JCM: Let’s start with the basics: just what is data analytics?
DJ: Data analytics, at its most basic level, is simply about organizing data in order to glean insights from them.
JCM: Okay, but what kinds of insights are we talking about? Or, more generally, what kinds of problems do people use data analytics to solve?
DJ: So, the questions one can ask of data fall into three large buckets.
First, we have questions about the structure of existing data. For example, “Who exactly is buying my product?” But also, more generally, “What patterns or correlations can we find in existing data?”
Second, we have questions about cause and effect, or scientific questions. For example, “Does the use of my product increase business performance for my customers?”
And finally, we have questions about likely future outcomes based on the data, which fall into the category of predictive analytics. “Based on the data I have, which customers are likely to buy which of my products in the next six months?”
JCM: Is there a particular set of tools or methods you use in data analytics to answer these different types questions?
DJ: Yes and no. Analytics draws upon a broad toolset for teasing the answers to these questions from the data. But not all tools are equally efficient—or desirable—in finding answers to particular questions. Think of an archeological dig: some parts of the job call for an earth-mover, such as removing top layers of soil, debris, or even structures to get closer to desired strata at scale, whereas some parts call for a shovel, some a hand spade, and some, final parts demand a toothbrush.
JCM: So let’s say you want to start developing your data-analytics skills from scratch. Would you need to learn programming? Or can you start with SQL queries and applications like Microsoft Excel and Tableau?
DJ: You could always start to learn data analytics within SQL, Excel, and Tableau. But those tools would limit you to a fairly restricted set of data against which to ask the three questions I mentioned before. The data would have to be relatively clean, structured data without too many variables, which are also known as dimensions.
JCM: Okay, let’s say you add the ability to analyze large datasets with a programming language like R or Python. What else will you be able to do with data then?
DJ: If you add some big-data programming skills, you can tackle a broader set of data. Through programming, you can help reduce the dimensionality of data, which might have hundreds or even thousands of variables, to find only the most relevant few you need to get desired insights.
Better programming chops also opens the door to dealing with additional data types, such as unstructured data or streaming data.
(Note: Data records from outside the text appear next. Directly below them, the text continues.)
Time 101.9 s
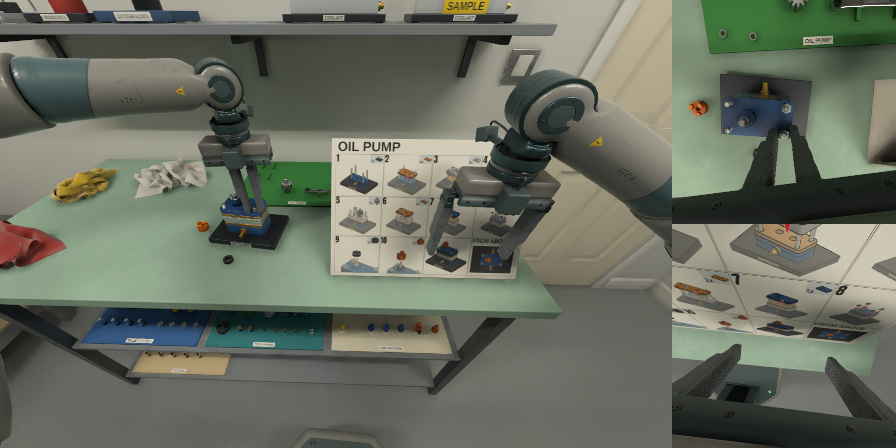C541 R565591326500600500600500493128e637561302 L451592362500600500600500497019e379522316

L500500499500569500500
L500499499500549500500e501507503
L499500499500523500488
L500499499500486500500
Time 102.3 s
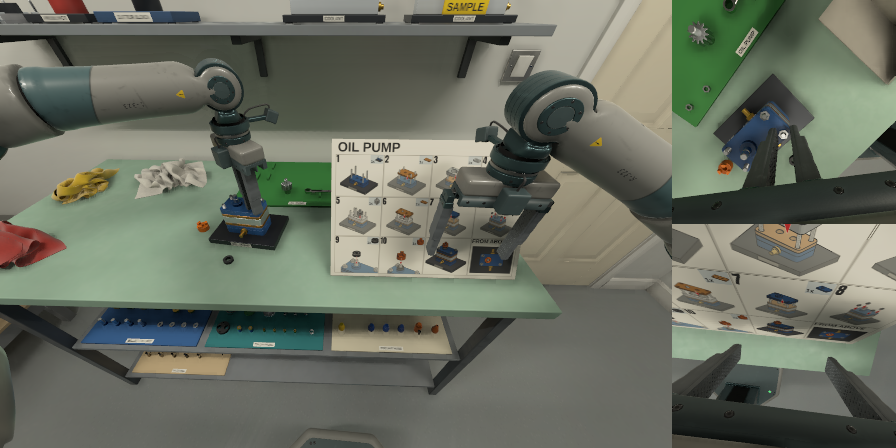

JCM: You mentioned big-data programming skills. What’s another skill set that would open up more capabilities and possibilities?
DJ: Machine learning skills, for sure.
JCM: And what else can you do with machine learning skills?
DJ: Machine learning (ML) skills let you make more sophisticated extrapolations and classifications from the data. For example, with Excel you can do only statistical regression, but ML makes available more sophisticated tools like logistic regression, decision trees, and support-vector machines.
I should add, by the way, that ML doesn’t necessarily require coding; open-source tools, like Weka, have a pretty good GUI, as do commercial tools like TIBCO Spotfire.
JCM: Okay, that’s interesting. So can you tell me one more skill set that can open additional possibilities in data analytics?
DJ: Deep learning would be the next step or skill set beyond machine learning.
JCM: Deep learning? How is that different from machine learning?
DJ: Deep learning (DL) goes a little beyond traditional ML in that it supports unsupervised learning. To explain that a little more, traditional ML requires you to identify the important features in the data on which to train the ML algorithm to make extrapolations/classifications. DL, on the other hand, uses unsupervised learning, which means that the algorithm itself goes through countless iterations to identify the pertinent features to use without human direction.
JCM: So to sum up, it sounds like you can do a lot of data analysis without programming, as long as that data is well-structured. But to really dig into the massive amount of unstructured data out there in the wild, or to perform unsupervised learning of data, you really need programming skills.
DJ: That’s accurate. If people without programming skills are interested in exploring the field, they could always start by learning how to analyze structured data through applications and SQL queries. Then a lot of those concepts and skills they learn along the way will serve as a foundation to richer analysis through programming, if they choose to pursue that later.
JCM: Very good. Thanks for your time, David.
DJ: You’re welcome!